Yeah, we can! But, we need projects with a clear scope and two mentors who are willing to provide guidance to students throughout the summer (May-August) as they develop their projects. And, this is not necessarily the case with community wishlist projects that are not in the top 10. In the past, we have tried to promote the wishlist projects through our outreach programs but couldn't make any progress.
If any developer is interested in mentoring a project from the wishlist, I would be happy to chat with them!
*Srishti Sethi* Developer Advocate Wikimedia Foundation https://wikimediafoundation.org/
On Tue, Feb 26, 2019 at 7:01 PM James Heilman jmh649@gmail.com wrote:
We have a lot of amazing potential projects that just missed the selection criteria for the community wish list in 2019
https://meta.wikimedia.org/wiki/Community_Wishlist_Survey_2019/Results
Would some of these quality as projects?
James
On Tue, Feb 26, 2019 at 2:11 PM Srishti Sethi ssethi@wikimedia.org wrote:
Hello everyone,
Wikimedia has been accepted as a mentor organization in the Google Summer of Code 2019 with 207 open source projects https://opensource.googleblog.com/2019/02/gsoc-2019-organizations.html :) And, application period for Outreachy Round 18 started last week.
We have listed a few ideas for projects for both programs on MediaWiki and we are looking for more. Unlike Google Summer of Code, Outreachy is open to non-students and non-coders and projects could be around documentation, design, translation research, outreach, etc. View current list of ideas:
https://www.mediawiki.org/wiki/Google_Summer_of_Code/2019
https://www.mediawiki.org/wiki/Outreachy/Round_18
Both these programs have a similar timeline for the summer round. Accepted candidates will work with mentors from May to August 2019. If you are interested in mentoring a project, create a task on Phabricator and tag it with #outreach-programs-projects and #Google-Summer-of-Code (2019) or #Outreachy (Round 18). You can also choose to mentor for projects already on outreach-programs-projects https://phabricator.wikimedia.org/tag/outreach-programs-projects/ workboard. Remember, every project must have two mentors.

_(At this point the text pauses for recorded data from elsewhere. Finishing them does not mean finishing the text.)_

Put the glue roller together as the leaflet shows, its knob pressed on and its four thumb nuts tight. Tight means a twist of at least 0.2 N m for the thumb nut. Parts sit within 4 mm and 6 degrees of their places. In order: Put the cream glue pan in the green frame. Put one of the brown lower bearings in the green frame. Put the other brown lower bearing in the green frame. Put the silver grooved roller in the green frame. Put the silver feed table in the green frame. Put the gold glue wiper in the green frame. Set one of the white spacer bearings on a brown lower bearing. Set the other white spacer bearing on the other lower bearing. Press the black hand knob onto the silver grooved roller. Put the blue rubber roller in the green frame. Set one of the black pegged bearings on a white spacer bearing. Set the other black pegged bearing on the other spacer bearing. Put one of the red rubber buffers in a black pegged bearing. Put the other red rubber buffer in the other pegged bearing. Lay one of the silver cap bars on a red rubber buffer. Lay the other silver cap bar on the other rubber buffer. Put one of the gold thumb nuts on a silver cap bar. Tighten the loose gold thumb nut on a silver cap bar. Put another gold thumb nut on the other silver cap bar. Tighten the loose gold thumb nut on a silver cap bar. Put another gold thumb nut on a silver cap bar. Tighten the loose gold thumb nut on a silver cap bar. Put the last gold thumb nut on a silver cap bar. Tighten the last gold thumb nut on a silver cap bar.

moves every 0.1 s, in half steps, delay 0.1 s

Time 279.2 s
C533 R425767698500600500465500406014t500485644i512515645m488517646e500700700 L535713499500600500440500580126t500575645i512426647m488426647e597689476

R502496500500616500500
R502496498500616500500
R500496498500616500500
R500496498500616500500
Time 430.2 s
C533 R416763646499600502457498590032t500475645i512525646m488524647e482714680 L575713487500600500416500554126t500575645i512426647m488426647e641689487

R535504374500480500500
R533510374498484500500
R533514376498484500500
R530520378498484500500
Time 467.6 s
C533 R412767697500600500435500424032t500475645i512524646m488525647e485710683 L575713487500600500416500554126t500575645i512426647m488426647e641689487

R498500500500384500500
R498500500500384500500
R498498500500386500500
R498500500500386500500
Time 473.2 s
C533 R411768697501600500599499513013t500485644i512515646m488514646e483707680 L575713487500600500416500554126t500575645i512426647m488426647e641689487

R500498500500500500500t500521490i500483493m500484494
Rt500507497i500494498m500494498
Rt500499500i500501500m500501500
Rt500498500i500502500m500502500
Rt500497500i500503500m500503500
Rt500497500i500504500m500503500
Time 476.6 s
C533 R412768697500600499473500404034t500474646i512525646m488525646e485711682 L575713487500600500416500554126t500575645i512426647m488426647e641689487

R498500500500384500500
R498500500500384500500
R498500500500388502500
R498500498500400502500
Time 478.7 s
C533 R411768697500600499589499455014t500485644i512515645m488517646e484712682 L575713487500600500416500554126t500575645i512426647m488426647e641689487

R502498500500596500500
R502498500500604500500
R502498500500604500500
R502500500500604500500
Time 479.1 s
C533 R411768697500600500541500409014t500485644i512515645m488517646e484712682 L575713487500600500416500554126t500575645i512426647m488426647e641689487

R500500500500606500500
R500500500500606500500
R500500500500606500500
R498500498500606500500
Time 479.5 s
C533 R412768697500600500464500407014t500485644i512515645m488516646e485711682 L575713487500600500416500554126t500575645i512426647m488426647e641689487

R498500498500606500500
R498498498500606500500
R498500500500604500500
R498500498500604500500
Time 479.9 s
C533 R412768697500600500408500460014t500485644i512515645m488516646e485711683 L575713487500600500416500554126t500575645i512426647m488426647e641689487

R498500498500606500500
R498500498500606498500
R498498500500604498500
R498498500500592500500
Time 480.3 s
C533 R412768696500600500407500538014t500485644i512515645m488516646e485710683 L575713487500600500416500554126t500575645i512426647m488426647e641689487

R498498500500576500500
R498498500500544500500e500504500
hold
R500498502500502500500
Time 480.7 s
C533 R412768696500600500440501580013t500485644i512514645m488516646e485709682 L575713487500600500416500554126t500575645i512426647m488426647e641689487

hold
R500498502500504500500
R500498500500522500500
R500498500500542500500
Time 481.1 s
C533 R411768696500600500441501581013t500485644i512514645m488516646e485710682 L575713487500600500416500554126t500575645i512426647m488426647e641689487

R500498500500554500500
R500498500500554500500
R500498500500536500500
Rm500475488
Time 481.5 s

Some helpful resources for you:
- Learn more about the roles and responsibilities of a mentor:
https://www.mediawiki.org/wiki/Google_Summer_of_Code/Mentors https://www.mediawiki.org/wiki/Outreachy/Mentors
- View full program timeline:
https://developers.google.com/open-source/gsoc/timeline https://www.outreachy.org/apply/project-selection/
Looking forward to your participation! :)
Cheers,
Srishti, Derick and Pratyush (Wikimedia org admins)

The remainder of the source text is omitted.